1946-1948: If World War II took its toll on the Band, the war also produced perhaps its most unlikely director, Robert Ward (1917-2013). Returning from conducting the 7th Infantry Band in the Pacific, Ward was already a prolific composer when he took a part-time gig at Columbia. He lasted just two years on the job, then turned to a Juilliard teaching career and, more and more, to composing opera. (His 1961 The Crucible, based on the Arthur Miller play, won a Pulitzer Prize.) Not long before he passed away at age 95, Ward warmly reminisced about his two autumns with the Marching Band. At the 1947 Yale game, he recalled, heavy rains drenched the Band’s U.S. Coast Guard surplus uniforms. “We had about 25 very soaked men on the field,” he said. “For the pre-game, the Yale Band formed the letters ‘HAIL COLUMBIA.’ We could barely manage to spell out ‘YALE.’”
1949-1959: Like Ward, Hunter N. Wiley (1919-2004) was a WWII veteran – in his case, Navy. He also was an internationally known euphonium soloist who appeared frequently with the New York Philharmonic, the New York City Ballet Orchestra, and others. Arriving at a Band low point, he helped rouse Columbia alumni and administrators into providing needed instruments, new uniforms, and, most important, a dedicated band room located comfortably – if inappropriately – in Low Library, beneath the rotunda. After a decade he left for the University of Tampa.
1959-1967: Elias Dann ‘68PhD (1916-2008) was yet another WWII vet to lead the Columbia Bands. A Juilliard-trained violinist (he also played tuba), he conducted musicals while in uniform and afterwards led the national tour of “Oklahoma!” to 100 North American cities.
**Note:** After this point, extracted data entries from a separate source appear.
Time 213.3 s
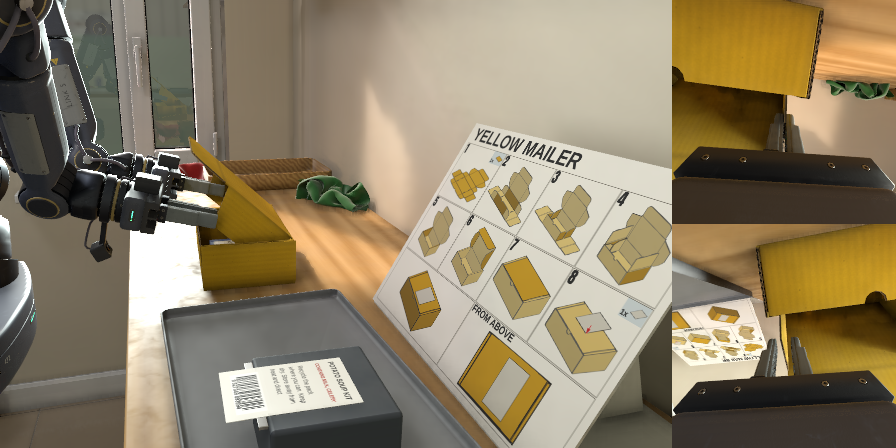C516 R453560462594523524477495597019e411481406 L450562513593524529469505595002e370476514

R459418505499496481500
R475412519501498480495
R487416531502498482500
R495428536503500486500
Shortly before he was to conduct the Concert Band in a new Aaron Copland work at Carnegie Hall, it was pointed out that the performance was not to be a world première, since the piece had been debuted two months earlier at an outdoor event in Arizona. Dann hesitated only a moment. “That’s OK,” he said. “We’ll have the indoor première.” After receiving his Columbia doctorate in musicology, he spent the rest of his career teaching at Florida State University, where he did not lead the band.
1979-1984: As a central figure in the Jazz Band and Wind Ensemble and drum major in the Marching Band, Rob Freeberg ’78CC practically lived in Ferris Booth Hall for a couple of his College years. Soon after graduation, he found himself at the helm of the Wind Ensemble, as the old Concert Band had started calling itself. He then made a career of teaching high school and leading bands of all sorts, mostly in and near Westchester, NY – big jazz bands, high school symphonic bands, pep bands – while doing freelance gigs as a trumpeter, arranger, and band leader. In 2012 he retired from daily teaching in New Rochelle and moved with his wife to southern Vermont to bike, hike, and ski. He hopes someday to get a dog to go with his pickup truck.
1984-1986: Joe Klein ‘58CC played euphonium in the Concert Band and sousaphone in the Marching Band and Pep Band, happily able to work the valves with his left hand and student-conduct with his right. He also was musical director of the Barnard Gilbert & Sullivan Society. After Columbia, he moved on to conduct Broadway musicals (more than 3,500 performances of Man of La Mancha alone) and spent 39 years as music director of Radio City Music Hall. He returned to campus to moonlight as Director of University Bands for a spell, and now teaches and coaches Columbia undergrads in voice and musical theater and advises student music groups when asked.